On Sat, 2015-03-21 at 13:34 +0100, Christoffer Dall wrote:
> Hi,
> 
> I have been experiencing a problematic crash running Xen on m400 over
> the last few days.  I already spoke to Ian and Stefano about this, but
> thought I'd summarize what I've seen so far and loop in a wider
> audience.
> 
> The basic setup is this:
>  - Two m400 nodes, one running Linux bare-metal, the other running
> Xen.
>  - The Xen node runs Dom0 and 1 DomU
>  - The m400 has a Mellanox Connectx-3 PCIe 10G ethernet card with two
> parts on it
>  - Dom0 uses NAT forwarding from Dom0's eth0 (which is connected to
> the internet) and regular bridging to eth1 which is connected to a
> private VLAN to the bare-metal node
>  - Dom0 and DomU are configured with 14GB of ram, 4 cpus each
>  - DomU runs apache2 serving the GCC manual (see
> https://github.com/chazy/kvmperf/blob/master/cmdline_tests/apache_install.sh)
> 
> The bare-metal node runs apache bench, like this: "ab -n 100000 -c 100
> http://secure-web.cisco.com/1r5tZ8-7RF8gHRANwFdizEZzgeMsjxVO0yKbYiV4zy7LeiUfYBXMkFq7FGW_SZ1x-VxdzyK-ErDsOUiQ9z2x-Ny7XkL_loHP8ene_BuNFscGyWmQ3r6CtXAYaZCY4xRmmPT1uJOsZDLMu7j-LfCOGmQDSdBwgW7QYukI2bCtTrXM/http%3A%2F%2F10.10.1.120%2Fgcc%2Findex.html"
> 
> (10.10.1.120 is the DomU IP address of the bridged interface to eth1)
> 
> What happens now is that the entire Xen node goes down.  I see various
> errors in the kernel log, some examples:
> http://pastebin.ubuntu.com/10642148/
> http://pastebin.ubuntu.com/10642177/
> http://pastebin.ubuntu.com/10642181/
> http://pastebin.ubuntu.com/10635573/
> 
> 
> All Linux kernels are 3.18 plus some tweaks for the m400 cartridge:
> https://github.com/columbia/linux-kvm-arm/tree/columbia-armvirt-3.18

Is it worth adding
https://git.kernel.org/cgit/linux/kernel/git/arm64/linux.git/commit/?id=285994a62c80f1d72c6924282bcb59608098d5ec to your kernel?
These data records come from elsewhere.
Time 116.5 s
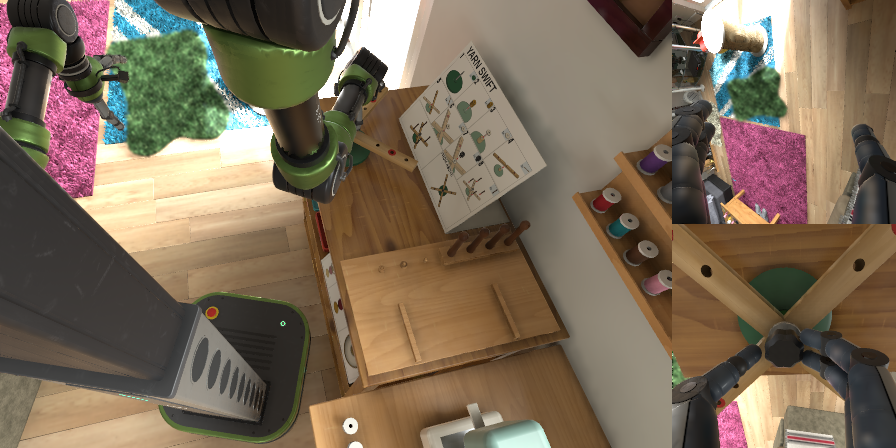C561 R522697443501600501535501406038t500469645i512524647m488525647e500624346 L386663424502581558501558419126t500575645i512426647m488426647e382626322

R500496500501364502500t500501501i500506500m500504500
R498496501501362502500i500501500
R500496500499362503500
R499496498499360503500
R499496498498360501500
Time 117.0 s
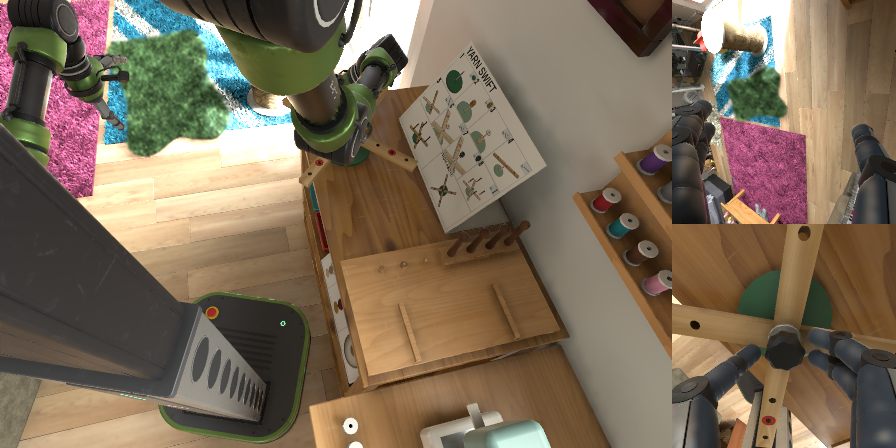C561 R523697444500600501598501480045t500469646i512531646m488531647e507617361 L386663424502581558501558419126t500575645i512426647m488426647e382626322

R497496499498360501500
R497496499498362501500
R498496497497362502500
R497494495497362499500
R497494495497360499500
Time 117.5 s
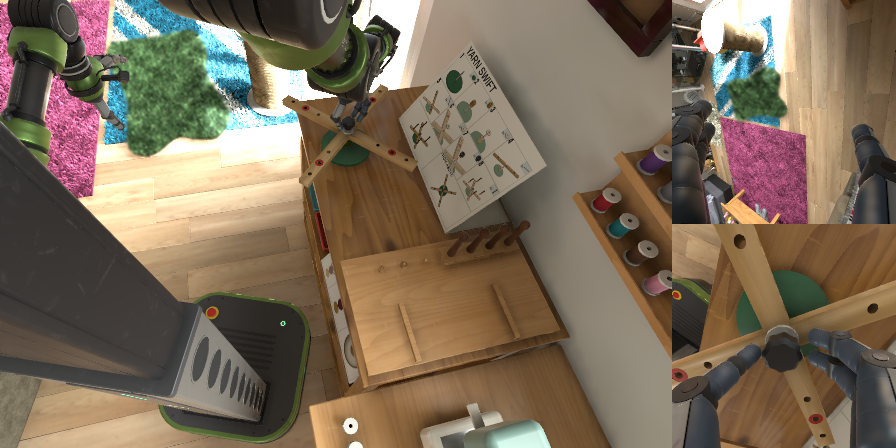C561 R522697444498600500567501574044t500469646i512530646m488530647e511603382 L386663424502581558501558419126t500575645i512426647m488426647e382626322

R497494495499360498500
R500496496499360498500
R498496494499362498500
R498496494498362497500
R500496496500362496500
It isn't Xen specific but it's perhaps possible that Xen opens the window wider.

How confident are you in
https://github.com/columbia/linux-kvm-arm/commit/5e29cb0478f3d90e4f568d6bea6840960331bcbb ?
(although I suppose you aren't running in ACPI mode if you are running
Xen?)

If we think the issue might be to do with coherency of foreign mappings
undergoing i/o from dom0 and we've already ruled out disk (by using a
loopback mounted rootfs) then it might be worth bodging netback to
always copy too.

Adding a call to skb_orphan_frags right before the netif_receive_skb in
drivers/net/xen-netback/netback.c:xenvif_tx_submit is a simple but
rather inefficient way of doing that (so I hope it doesn't perturb the
issue).

Stefano (who is more familiar with the Linux swiotlb side of things than
me) is travelling this week so he'll be on West coast time, not sure
when he gets off a plane nor if he's on email anyway (he's at ELC + this
ARM ACPI thing)

Ian.

> config: columbia_armvirt_defconfig (from the same tree:
> https://github.com/columbia/linux-kvm-arm/blob/columbia-armvirt-3.18/arch/arm64/configs/columbia_armvirt_defconfig)
> 
> 
> I have also tried applying a set of swiotlb fixes provided by Stefano
> to both the Dom0 and DomU kernel, like this:
> https://github.com/columbia/linux-kvm-arm/commits/columbia-armvirt-3.18-with-xen-fixes
> 
> 
> 
> With these patches I sometime also saw this error in the kernel log
> (but not always):
> http://pastebin.ubuntu.com/10635062/
> 
> 
> 
> Other data points of interest:
>  - Bare-metal serving apache doesn't exhibit this behavior
> 
>  - KVM guests with bridged networking on identical hardware/setup with
> the same kernels also don't exhibit this behavior
>  - Other physical identical nodes exhibit the same behavior
>  - Just running Dom0 serving apache without running DomU doesn't
> appear to exhibit this behavior
>  - Running apache on Dom0 and benchmarking the system using Dom0's ip
> address but running DomU idle in the background causes this behavior
> (http://pastebin.ubuntu.com/10642311/), but the system seems to stay
> alive (at least for much longer)!
> 
> 
> Stefano suggested that this could be related DMA cache coherency, but
> I'm not sure how to investigate that further.
> 
> 
> This is a somewhat urgent issue for us at Columbia so I would
> appreciate any feedback and/or ideas and will be happy to try out any
> debugging steps to get to the bottom of this.
> 
> 
> Thanks,
> -Christoffer
> 
> 

^ permalink raw reply	[flat|nested] 7+ messages in thread

* Re: Xen unstability on HP Moonshot m400
  2015-03-23 12:36 ` Ian Campbell
@ 2015-03-23 13:00   ` Christoffer Dall
  2015-03-23 23:58     ` Stefano Stabellini
  0 siblings, 1 reply; 7+ messages in thread
From: Christoffer Dall @ 2015-03-23 13:00 UTC (permalink / raw)
  To: Ian Campbell
  Cc: Robert Ricci, Stefano Stabellini, Marc Zyngier, xen-devel,
	msalter, Hull, Jim, Pranavkumar Sawargaonkar


[-- Attachment #1.1: Type: text/plain, Size: 3241 bytes --]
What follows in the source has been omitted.